KUALA LUMPUR (Feb 24): The FBM KLCI fell below the critical support level of 1,500 in early trade, with plantation counters being the main drag on the benchmark index, while fears over the Covid-19 virus continue to spread around the world, which also hit sentiment.
The benchmark index, which opened lower at 1,501.47 this morning, plunged to as low as 1,497.19 after falling 2.2%, the lowest point since Dec 21, 2011's 1,500.91. At 10.30am, the FBM KLCI stood at 1,507.69, 1.54% or 23.51 points lower compared to last Friday's close of 1,531.20.

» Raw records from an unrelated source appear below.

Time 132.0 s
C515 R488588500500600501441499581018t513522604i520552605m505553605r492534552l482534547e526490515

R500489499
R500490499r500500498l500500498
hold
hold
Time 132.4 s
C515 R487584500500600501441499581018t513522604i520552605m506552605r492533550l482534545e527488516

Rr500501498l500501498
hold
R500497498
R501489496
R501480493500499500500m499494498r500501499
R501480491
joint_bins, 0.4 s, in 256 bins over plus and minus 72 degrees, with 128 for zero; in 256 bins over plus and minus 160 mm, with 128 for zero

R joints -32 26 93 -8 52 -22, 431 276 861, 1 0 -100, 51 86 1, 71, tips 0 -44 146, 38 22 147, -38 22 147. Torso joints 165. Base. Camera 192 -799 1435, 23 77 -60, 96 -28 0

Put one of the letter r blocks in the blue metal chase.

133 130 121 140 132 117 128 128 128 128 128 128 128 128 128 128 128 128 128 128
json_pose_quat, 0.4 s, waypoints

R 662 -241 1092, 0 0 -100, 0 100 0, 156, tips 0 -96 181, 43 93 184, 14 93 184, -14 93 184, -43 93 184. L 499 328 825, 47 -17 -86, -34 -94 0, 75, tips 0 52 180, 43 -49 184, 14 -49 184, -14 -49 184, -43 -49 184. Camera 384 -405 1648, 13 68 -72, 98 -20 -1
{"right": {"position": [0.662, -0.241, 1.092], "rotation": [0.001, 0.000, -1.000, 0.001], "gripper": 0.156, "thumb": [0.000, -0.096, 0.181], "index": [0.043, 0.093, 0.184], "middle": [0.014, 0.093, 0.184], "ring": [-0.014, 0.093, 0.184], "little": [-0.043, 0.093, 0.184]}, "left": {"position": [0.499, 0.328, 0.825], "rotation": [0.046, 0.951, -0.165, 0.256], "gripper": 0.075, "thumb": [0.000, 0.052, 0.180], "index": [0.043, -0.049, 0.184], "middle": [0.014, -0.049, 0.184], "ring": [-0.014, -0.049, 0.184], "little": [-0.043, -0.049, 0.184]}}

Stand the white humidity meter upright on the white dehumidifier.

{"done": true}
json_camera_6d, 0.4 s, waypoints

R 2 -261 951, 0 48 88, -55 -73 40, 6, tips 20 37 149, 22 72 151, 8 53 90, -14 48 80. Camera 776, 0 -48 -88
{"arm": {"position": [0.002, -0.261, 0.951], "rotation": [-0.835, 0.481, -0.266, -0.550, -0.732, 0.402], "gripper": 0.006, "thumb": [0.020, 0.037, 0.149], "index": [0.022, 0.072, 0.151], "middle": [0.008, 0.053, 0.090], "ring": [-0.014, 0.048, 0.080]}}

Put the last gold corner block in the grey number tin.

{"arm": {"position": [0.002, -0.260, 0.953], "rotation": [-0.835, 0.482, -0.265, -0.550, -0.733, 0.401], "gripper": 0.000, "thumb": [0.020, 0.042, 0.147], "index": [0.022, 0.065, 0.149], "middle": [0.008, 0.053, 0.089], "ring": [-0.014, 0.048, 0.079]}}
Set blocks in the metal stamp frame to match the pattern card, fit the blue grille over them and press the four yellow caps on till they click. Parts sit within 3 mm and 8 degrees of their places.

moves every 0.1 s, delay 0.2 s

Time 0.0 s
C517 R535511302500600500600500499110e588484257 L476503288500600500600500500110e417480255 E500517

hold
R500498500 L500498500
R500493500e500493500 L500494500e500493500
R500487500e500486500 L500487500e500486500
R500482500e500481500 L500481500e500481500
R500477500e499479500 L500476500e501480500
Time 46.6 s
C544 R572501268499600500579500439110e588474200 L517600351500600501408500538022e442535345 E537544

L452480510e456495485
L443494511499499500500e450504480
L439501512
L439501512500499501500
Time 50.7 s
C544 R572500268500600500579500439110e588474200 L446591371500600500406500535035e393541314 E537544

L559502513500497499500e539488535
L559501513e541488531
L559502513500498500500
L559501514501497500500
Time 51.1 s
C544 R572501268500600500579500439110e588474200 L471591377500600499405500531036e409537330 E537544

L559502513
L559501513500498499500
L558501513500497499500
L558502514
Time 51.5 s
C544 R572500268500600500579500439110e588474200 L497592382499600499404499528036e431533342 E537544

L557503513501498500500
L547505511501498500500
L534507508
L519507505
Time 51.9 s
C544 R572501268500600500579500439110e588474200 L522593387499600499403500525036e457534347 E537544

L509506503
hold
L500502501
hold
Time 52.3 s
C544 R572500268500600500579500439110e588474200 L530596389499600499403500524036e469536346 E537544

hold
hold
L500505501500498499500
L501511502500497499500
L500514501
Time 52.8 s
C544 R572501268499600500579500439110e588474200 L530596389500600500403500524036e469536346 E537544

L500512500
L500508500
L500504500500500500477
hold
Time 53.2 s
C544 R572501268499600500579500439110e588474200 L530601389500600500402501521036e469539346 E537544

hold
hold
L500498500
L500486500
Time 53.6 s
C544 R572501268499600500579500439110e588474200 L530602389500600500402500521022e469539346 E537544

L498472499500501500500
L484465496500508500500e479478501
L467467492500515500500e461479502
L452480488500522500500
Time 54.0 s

Year to date, The KLCI fell 5.1% or 81.16 points from 1,588.76 on Dec 31, 2019.
Among the 30 component stocks, the top losers were led by plantation counters, such as Kuala Lumpur Kepong Bhd (KLK), Sime Darby Plantation Bhd, PPB Group Bhd and IOI Corp.
KLK's share price fell 4.48% or RM1.04 to RM22.16, while Sime Darby Plantation sank 2.77% or 14 sen to RM4.91. PPB shares declined 3.35% or 62 sen to RM17.88 and IOI Corp went down 2.7% or 12 sen to RM4.33.
Market breadth was negative with 814 losers and 104 gainers, while 180 counters traded unchanged. Volume was 1.46 billion shares valued at RM1.23 billion.
On the currency front, the ringgit is weakening against the greenback. At 10.40am, the ringgit was 4.2188 against the US dollar, after falling 0.65% to a near six-month low.
When contacted, TA Securities Holdings Bhd technical analyst Steven Soo told theedgemarkets.com that he sees more downside risk on KLCI as the political uncertainty would weigh on the market’s outlook.